We went to show that $\cap_{n=1}^{\infty} U_n$ dense $\iff \overline{\cap_{n=1}^{\infty} U_n}=X$
$\iff \forall x\in X, x\in \overline{\cap_{n=1}^{\infty} U_n}$    ($x$ is adherent to $\cap_{n=1}^{\infty} U_n$)
$\iff \forall x\in X, \forall \epsilon >0$,$\exists y\in B_\epsilon(x)\cap(\cap_{n=1}^{\infty} U_n)$
Proof:
Let $x\in X$, $\epsilon >0$
Since $U_1$ is dense, $x\in X=\overline U_1 \iff \text{x is adherent to}\ U_1$. So we have that $\exists y_1\in B_\epsilon(x)\cap U_1$.
Since $U_1$ is open, $\exists r_1>0$ such that $B_{r_1}(y_1)\subset U_1$
Since $U_2$ is dense, $\exists y_2\in B_{r_1}(y_1) \cap U_2$  ($y_1$ adherent to $U_2$)
Since $U_2$ is open, $\exists r_2$ such that $B_{r_2}(y_2)\subset U_2$
By shrinking $r_1$, we may arrange that $r_1<1$ and $\overline{B_{r_1}(y_1)}\subset U_1\cap B_\epsilon(x)$.
By shrinking $r_2$, we may arrange that $r_2<\frac{1}{2}$ and $\overline{B_{r_2}(y_2)}\subset U_2\cap B_{r_1}(y_1)$.
Continuing in this manner, we get that $\{y_n\}\subset X$ and a sequence $\{r_n\}$ such that $0<r_n<\frac{1}{n}$.
$\overline{B_{r_n}(y_n)}\subset U_n\cap B_{r_{n-1}}(y_{n-1})$. 
It follows that $\overline{B_{r_n}(y_n)}\subset B_{r_{n-1}}(y_{n-1})\subset B_{r_{n-2}}(y_{n-2})\subset ... \subset B_{r_1}(y_1)\subset B_\epsilon(x)$
If $m>n$, $y_m\in B_{r_n}(y_n) \iff d(y_n,y_m)<r_n \to 0$ $\implies \{y_n\}$ is Cauchy.
Since $X$ is complete, $y_n\to y\in X$
Claim: $y\in B_\epsilon (x)\cap(\cap_{n=1}^{\infty} U_n)$ ($\iff y\in \overline{\cap_{n=1}^{\infty}U_n}$)
Proof of claim: If $m>n, y_m\in B_{r_n}(y_n)$ If we remove the first $n$ terms, this sequence is a subset of $B_{r_n}(y_n)$
So $\{y_{n+1},y_{n+2},...\}\to y$
$\implies y\in \overline{B_{r_n}(x_n)}\subset U_n$  (by definition of closure)
$\implies y\in B_\epsilon (x)$
$y\in \cap_{n=1}^{\infty} U_n$ ($y$ is in each $U_n$). 
End of proof
Now, I am confused by the parts
"By shrinking $r_1$, we may arrange that $r_1<1$ and $\overline{B_{r_1}(y_1)}\subset U_1\cap B_\epsilon(x)$.
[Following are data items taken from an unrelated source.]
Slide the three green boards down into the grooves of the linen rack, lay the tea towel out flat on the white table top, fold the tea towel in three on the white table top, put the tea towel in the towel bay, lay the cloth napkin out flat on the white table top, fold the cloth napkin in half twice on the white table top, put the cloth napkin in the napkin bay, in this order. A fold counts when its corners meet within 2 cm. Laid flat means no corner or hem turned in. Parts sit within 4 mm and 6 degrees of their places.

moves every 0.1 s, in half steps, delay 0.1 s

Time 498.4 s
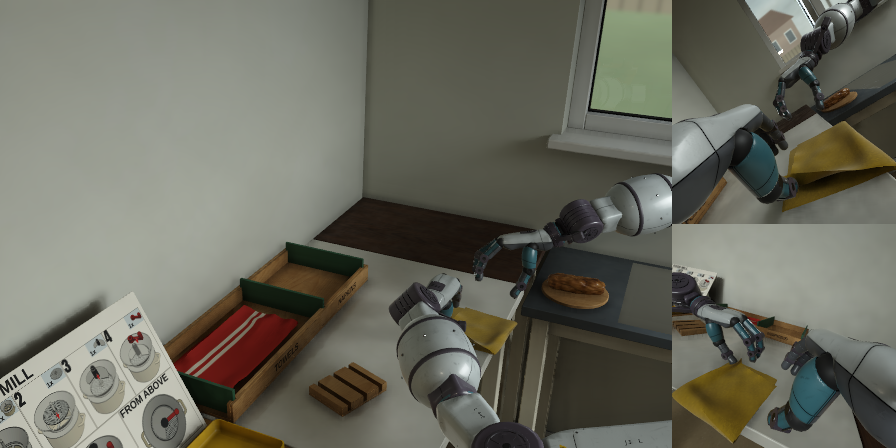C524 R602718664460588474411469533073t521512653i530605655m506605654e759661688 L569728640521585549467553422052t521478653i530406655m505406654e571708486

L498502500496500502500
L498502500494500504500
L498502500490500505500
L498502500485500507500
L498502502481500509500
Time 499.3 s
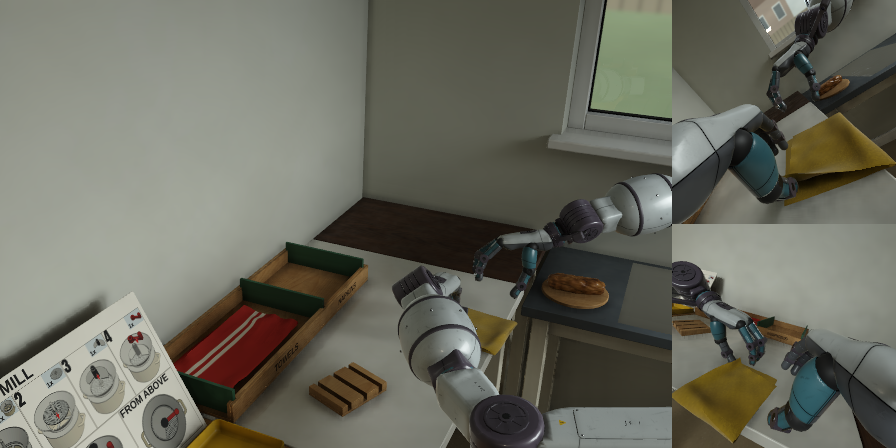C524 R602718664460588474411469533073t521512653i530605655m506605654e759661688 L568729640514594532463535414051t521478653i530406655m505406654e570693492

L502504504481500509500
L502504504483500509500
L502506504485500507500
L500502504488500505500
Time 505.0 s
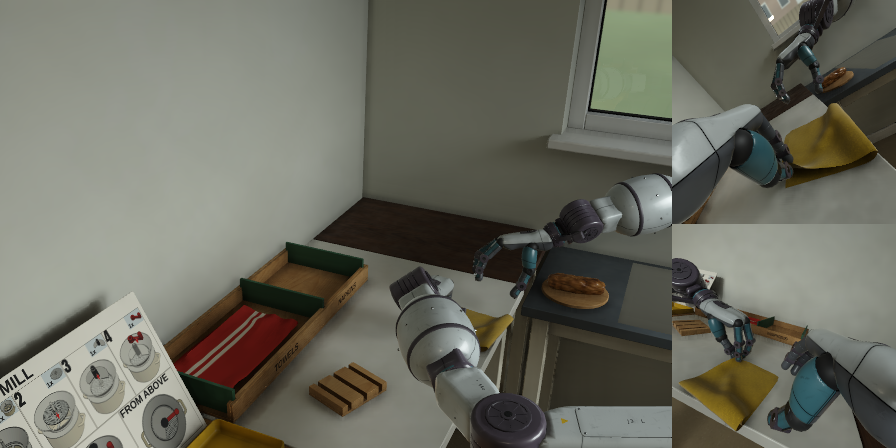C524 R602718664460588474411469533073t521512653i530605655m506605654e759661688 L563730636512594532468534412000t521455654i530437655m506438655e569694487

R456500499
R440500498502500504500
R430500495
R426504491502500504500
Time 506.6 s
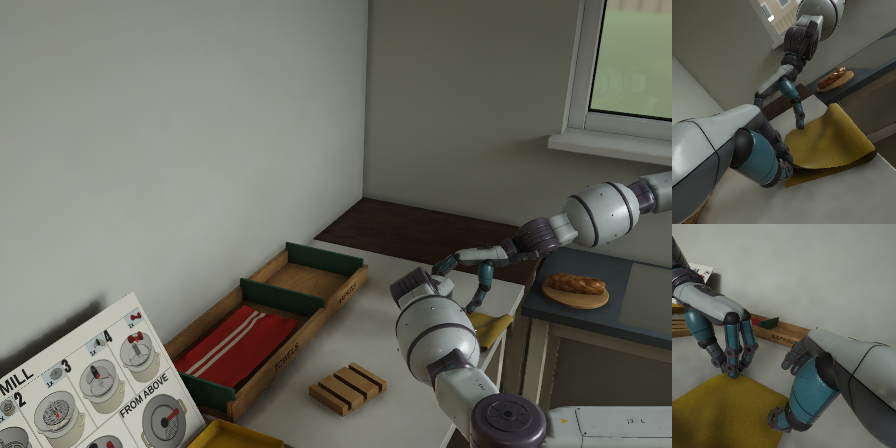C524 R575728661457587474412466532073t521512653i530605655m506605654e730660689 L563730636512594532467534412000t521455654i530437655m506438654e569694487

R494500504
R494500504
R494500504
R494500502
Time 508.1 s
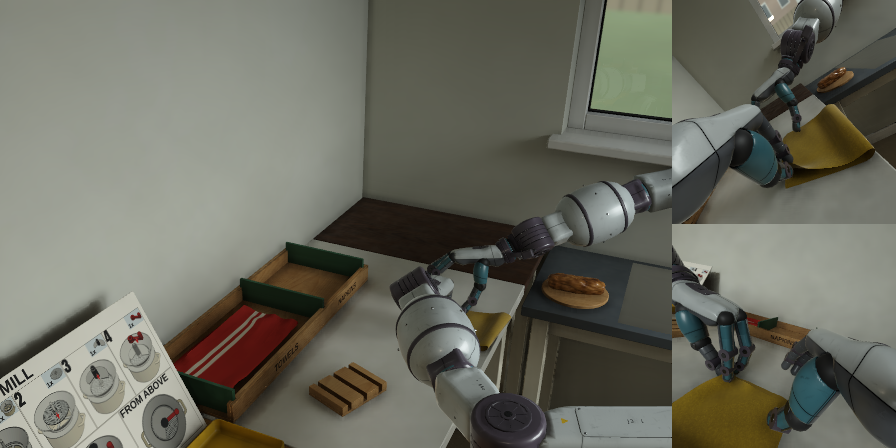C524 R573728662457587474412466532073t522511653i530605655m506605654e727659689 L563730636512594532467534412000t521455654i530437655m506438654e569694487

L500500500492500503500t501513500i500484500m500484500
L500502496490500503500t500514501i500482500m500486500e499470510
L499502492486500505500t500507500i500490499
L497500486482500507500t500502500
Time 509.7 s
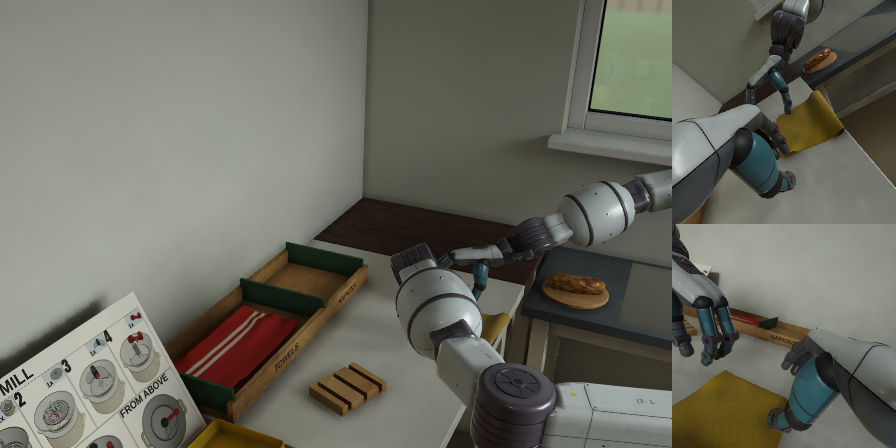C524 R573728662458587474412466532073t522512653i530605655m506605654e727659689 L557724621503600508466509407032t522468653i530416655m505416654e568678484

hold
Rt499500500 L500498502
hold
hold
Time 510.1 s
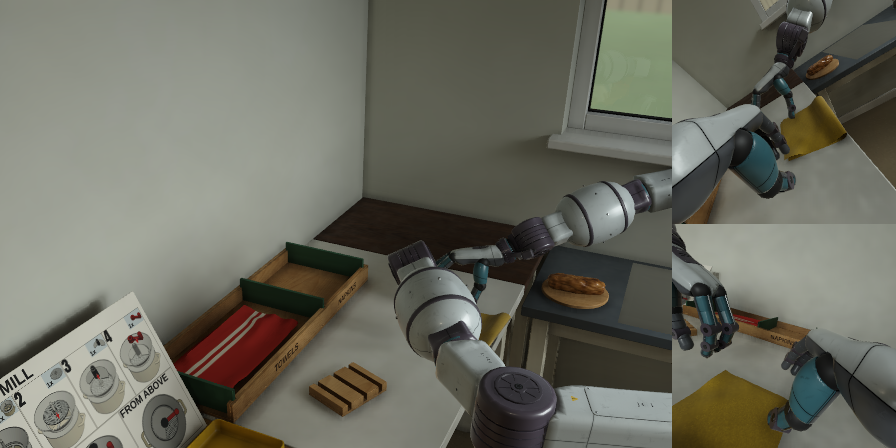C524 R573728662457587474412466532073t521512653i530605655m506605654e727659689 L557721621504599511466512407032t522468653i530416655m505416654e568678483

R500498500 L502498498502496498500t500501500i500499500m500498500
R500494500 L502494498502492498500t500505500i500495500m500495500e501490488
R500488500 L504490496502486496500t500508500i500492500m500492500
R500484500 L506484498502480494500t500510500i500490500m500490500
By shrinking $r_2$, we may arrange that $r_2<\frac{1}{2}$ and $\overline{B_{r_2}(y_2)}\subset U_2\cap B_{r_1}(y_1)$."
Is this because the intersection $U_1\cap B_\epsilon(x)$ is open so we can find $r_1$ small enough to stay in the set? Why can we conclude further that the closure of this open ball is contained in the intersection?
 A: You are right for the first part. For your second question, we may find an $r<1$ such that$B_r(y_2)\subset U_2\cap B_{r_1}(y_1)$. Then we can take $r_2=\frac r2$, since in a metric space, by the triangle inequality, we have $\overline{B_r(x)} \subset B_{2r}(x)$.
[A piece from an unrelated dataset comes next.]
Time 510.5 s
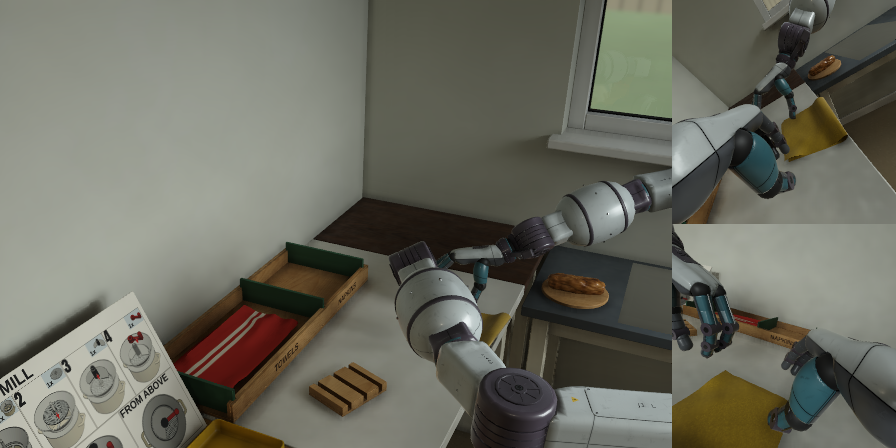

A: We have a non-empty open set $B_{r_{n-1}}(y_{n-1}) \cap U_n$ for some $n$ (by the adherence point property, because $U_n$ is dense, so $y_{n-1}$ lies in its closure); the set is open as an intersection of an open ball (so open) and the open $U_n$.
So we can always pick some point $y_n \in B_{r_{n-1}}(y_{n-1}) \cap U_n$. Because that set is open, $y_n$ is an interior point of it, so there is some $s>0$ with 
$$B_s(y_n) \subseteq B_{r_{n-1}}(y_{n-1}) \cap U_n$$
And as $0< s' \le s$ implies $B_{s'}(y_n) \subseteq B_s(y_n)$ (simply by definition: $d(y_n, z) < s'$ then implies $d(y_n, z)< s$ for any $z$) we can take any smaller radius and still have the inclusion of $B_{s'}(y_n)$ into $B_{r_{n-1}}(y_{n-1}) \cap U_n$. So for example take $r_n = \min(\frac{s}{2}, \frac{1}{n+1})$ which is $< s$ (so the inclusion holds) and $\le \frac{1}{n+1} < \frac{1}{n}$ as well.
As $\overline{B_{\frac{s}{2}}(z)} \subseteq B_s(z)$ for any $s>0$ and $z$ in a metric space, and as $r_n \le \frac{s}{2}$, we ensure that 
$$\overline{B_{r_n}(y_n)} \subseteq B_s(y_n) \subseteq B_{r_{n-1}}(y_{n-1}) \cap U_n$$
as required. These steps define $y_n$ and $r_n$ by recursion.